Magna, or magnesium, chloride is a common ingredient used to bind edible soy products, including tofu, and as a chemical de-icer. The product is effective for melting ice on your walkway but will wreak havoc on your indoor carpeting. Magnesium chloride de-icer effectively melts ice at below-zero temperatures but has a catastrophic effect on your carpeting, according to the Utah State University Cooperative Extension. Use the correct tools to salvage your magnesium chloride-stained carpets.
- Shop vac or industrial vacuum
- Wet/dry vac or towels
- 2 tbsp. liquid dish soap
- Plastic scrub brush
- 1/4 cup rubbing alcohol
Remove the loose magnesium chloride de-icer, using a shop vac or industrial vacuum. Don't attempt to use your household vacuum to remove the de-icer; you could damage the machine. Continue to run the vacuum over the affected area until the loose de-icer is completely removed.
Bring 1 gallon of water to a boil over high heat. Continue to heat the water until it reaches a temperature of 180 to 190 degrees Fahrenheit.
Remove the water from the heat and rinse the affected carpet. Allow the carpet to air dry or remove the excess moisture with a wet/dry vac or soak it up with towels.

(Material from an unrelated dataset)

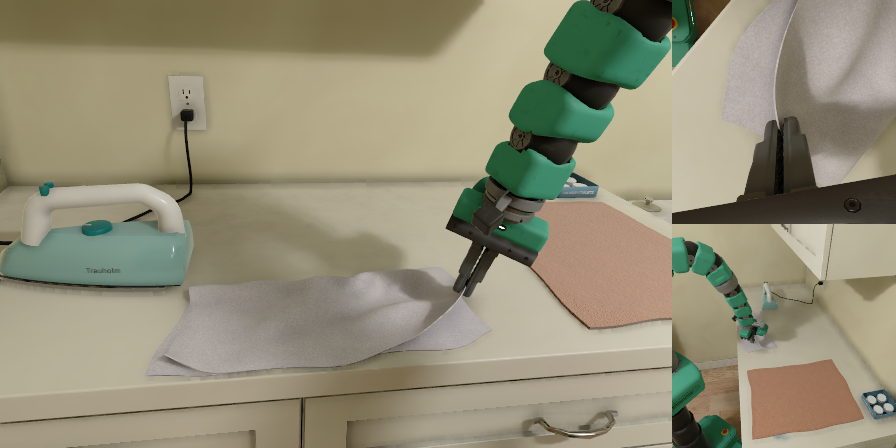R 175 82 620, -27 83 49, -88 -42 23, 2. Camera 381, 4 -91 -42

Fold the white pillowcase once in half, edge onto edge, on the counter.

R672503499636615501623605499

Create a mixture of 2 tablespoons of liquid dish soap and 1/2 gallon of hot water. Stir the ingredients to create a sudsy mixture and pour it onto the affected carpeting. Work the mixture into the carpeting with a plastic scrub brush to prevent leaving a greasy buildup from the magna chloride.
Create a mixture of 1 gallon of hot water and 1/4 cup of rubbing alcohol. Pour the mixture onto the affected carpet to remove the soapy mixture and any remaining de-icer.
Dab at the carpet with a towel to remove excess liquid and allow it to dry completely before using.